По свидетельству Ремизова, еще летом 1904 г., в один из своих приездов в Москву, к родственникам он взял дневник своей матери — Марии Александровны Найденовой, которая к этому времени была очень больной, немощной и совершенно отрешенной от жизни (См.: На вечерней заре. II. S. 261). Дневник Марии Александровны, запечатлевший поворотные события в ее судьбе, лег в основу рассказа. Молодость матери, выпускницы, как и героиня рассказа, немецкой школы, была связана с московским Богородским кружком нигилистически настроенной молодежи (подобно ‘Сокольническому’ кружку в романе Лескова ‘Некуда’). Среди других членов кружка оказался художник, с которым молодая девушка готова была навсегда связать свою жизнь. Но взаимная любовь была разрушена невозможностью для избранника оставить семью. Глубокое разочарование круто изменило отношение Марии Александровны к жизни, которую с этого времени она проживала, словно ‘назло’. Так, вопреки истинному чувству, она вышла замуж за известного московского галантерейщика Михаила Алексеевича Ремизова. Преданность мужа не смогла удержать Марию Александровну, и однажды, без видимых на то причин, она забирает своих троих сыновей и возвращается в отчий дом, где всем им приходится примиряться с унизительным положением ‘бедных родственников’, находящихся под опекунством преуспевающих старших братьев Найденовых. Подр. о судьбе М. А. Найденовой см.: Кодрянская. С. 67—68, 77—78 Скрытые аллюзии, относящиеся к творчеству Лескова, задали необычный для творчества Ремизова 1910 гг. московский топос рассказа (Ср. с многочисленным упоминанием московских святынь и колоколов в романе ‘Некуда’).
Иван Великий — архитектурный ансамбль московского Кремля (1505—1600), объединяющий церковь, колокольни и дозорную башню Звон Ивановской колокольни имел особую мелодию и назывался ‘красным звоном’.
…ударят в Успенском — Успенский собор в Кремле, построен при Иване III в. (1475—1479) Аристотелем Фиораванти.
…звон у Симонова… — имеются в виду колокола Симонова монастыря (конец XIV — конец XVII) — некогда мощной крепости, служившей для защиты Москвы с юго-востока от набегов татар.

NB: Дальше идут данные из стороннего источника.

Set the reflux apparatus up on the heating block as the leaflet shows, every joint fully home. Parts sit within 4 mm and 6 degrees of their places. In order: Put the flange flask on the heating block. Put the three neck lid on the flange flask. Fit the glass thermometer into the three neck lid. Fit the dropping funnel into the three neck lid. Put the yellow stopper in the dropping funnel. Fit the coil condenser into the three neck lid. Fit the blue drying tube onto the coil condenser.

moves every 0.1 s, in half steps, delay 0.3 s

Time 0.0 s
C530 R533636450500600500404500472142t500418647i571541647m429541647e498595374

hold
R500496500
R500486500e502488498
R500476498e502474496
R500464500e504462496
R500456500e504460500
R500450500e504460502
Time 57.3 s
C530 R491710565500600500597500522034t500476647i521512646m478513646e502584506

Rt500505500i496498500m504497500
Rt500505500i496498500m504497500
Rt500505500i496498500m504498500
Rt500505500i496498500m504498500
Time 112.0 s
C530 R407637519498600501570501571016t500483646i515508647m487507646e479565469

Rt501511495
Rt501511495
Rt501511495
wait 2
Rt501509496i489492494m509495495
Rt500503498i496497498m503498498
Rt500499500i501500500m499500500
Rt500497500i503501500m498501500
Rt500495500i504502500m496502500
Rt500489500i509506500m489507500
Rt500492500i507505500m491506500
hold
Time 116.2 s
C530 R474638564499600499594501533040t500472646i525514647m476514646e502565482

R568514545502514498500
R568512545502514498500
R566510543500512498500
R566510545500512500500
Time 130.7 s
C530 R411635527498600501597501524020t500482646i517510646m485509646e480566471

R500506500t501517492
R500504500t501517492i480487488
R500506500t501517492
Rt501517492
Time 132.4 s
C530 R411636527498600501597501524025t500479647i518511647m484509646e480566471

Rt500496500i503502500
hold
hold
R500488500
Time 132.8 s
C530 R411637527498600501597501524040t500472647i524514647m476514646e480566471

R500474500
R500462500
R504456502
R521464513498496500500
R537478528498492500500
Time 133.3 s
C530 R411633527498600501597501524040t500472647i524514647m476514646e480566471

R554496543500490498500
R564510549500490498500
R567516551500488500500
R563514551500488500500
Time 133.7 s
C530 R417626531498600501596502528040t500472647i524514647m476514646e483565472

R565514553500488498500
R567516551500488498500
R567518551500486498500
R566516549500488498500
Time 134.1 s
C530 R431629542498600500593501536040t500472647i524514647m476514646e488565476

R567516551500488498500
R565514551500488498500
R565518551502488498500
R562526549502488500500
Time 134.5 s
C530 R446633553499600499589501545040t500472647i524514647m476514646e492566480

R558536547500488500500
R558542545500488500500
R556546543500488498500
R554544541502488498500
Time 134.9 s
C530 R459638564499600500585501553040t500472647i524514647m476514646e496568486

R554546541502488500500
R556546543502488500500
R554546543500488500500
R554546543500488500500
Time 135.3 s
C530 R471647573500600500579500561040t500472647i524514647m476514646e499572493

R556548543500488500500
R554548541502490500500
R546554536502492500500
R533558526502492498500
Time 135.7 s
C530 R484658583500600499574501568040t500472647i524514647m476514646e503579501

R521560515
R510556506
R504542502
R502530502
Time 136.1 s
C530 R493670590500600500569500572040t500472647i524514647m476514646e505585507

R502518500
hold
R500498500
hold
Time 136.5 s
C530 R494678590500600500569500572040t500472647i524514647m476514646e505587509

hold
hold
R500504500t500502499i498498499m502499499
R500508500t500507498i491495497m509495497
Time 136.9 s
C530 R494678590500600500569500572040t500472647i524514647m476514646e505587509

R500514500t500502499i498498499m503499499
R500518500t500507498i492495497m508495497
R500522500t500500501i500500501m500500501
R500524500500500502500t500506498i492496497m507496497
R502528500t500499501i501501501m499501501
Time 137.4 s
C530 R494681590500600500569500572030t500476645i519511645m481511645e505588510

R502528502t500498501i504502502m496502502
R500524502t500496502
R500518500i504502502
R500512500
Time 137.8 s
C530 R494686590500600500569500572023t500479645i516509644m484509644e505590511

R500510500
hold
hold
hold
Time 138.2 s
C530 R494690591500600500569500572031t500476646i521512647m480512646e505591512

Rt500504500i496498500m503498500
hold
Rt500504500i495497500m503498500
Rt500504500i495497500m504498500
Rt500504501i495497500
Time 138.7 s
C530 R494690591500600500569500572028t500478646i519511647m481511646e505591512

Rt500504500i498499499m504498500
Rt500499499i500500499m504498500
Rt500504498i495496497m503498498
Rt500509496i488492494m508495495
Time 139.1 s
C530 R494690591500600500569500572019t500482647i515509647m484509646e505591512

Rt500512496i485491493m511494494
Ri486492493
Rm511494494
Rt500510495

…у Семена Столпника… — церковь Симеона Столпника за Яузой, по преданию построенная Борисом Годуновым в память о дне своего венчания на царство (1 сентября 1598 г.).
…у Сергия в Рогожской… — имеется в виду церковь преподобного Сергия Радонежского (1796—1818) в Рогожской заставе.
…у Мартына Исповедника.. — церковь Мартина Исповедника в Таганке, в Алексеевской новой слободе (1791—1801).
…у Воскресения в Гончарах — подразумевается церковь Воскресения Христа в Гончарной слободе, находившаяся на левом берегу Яузы, на Таганском холме.
…на Хиве в переулок… — Хива — московская улица, известная с XVIII в. (ныне Добровольческая), происхождение названия которой имеет две версии: по стоявшему там двору, где останавливались купцы и послы из ханства Хива (древний Хорезм), или по расположенному там же кабаку ‘Хива’.
Красная горка — народный праздник, приходящийся на первую неделю после Пасхи (Фомину неделю), который связан, с одной стороны, с поминовением родителей, с другой — с свадебными обрядами.
…подал весть есак… все колокола звонят… немчин, годунов, широкий, глухой, карнаухий, пере спор, сокол, медведьмосковский звон. — Перечисляются народные названия московских колоколов, каждый из которых имел свой звук и мелодию.
Покров — здесь: икона Покрова Божьей Матери.
…читает по утрам Московский Листок — ежедневная политико-литературная, общественная газета, издававшаяся в Москве с 1901 по 1916.
‘Искони бе Слово, И Слово бе от Бога, и Бог бе Слово. Се бе искони от Бога…’ — начало Евангелия от Иоанна: ‘В начале было Слово, и Слово было у Бога, и Слово было Бог’.

————————————————————————-

Источник текста: Ремизов А.М. Собрание сочинений. М.: Русская книга, 2000. Том 3. Оказион. С. 440—453.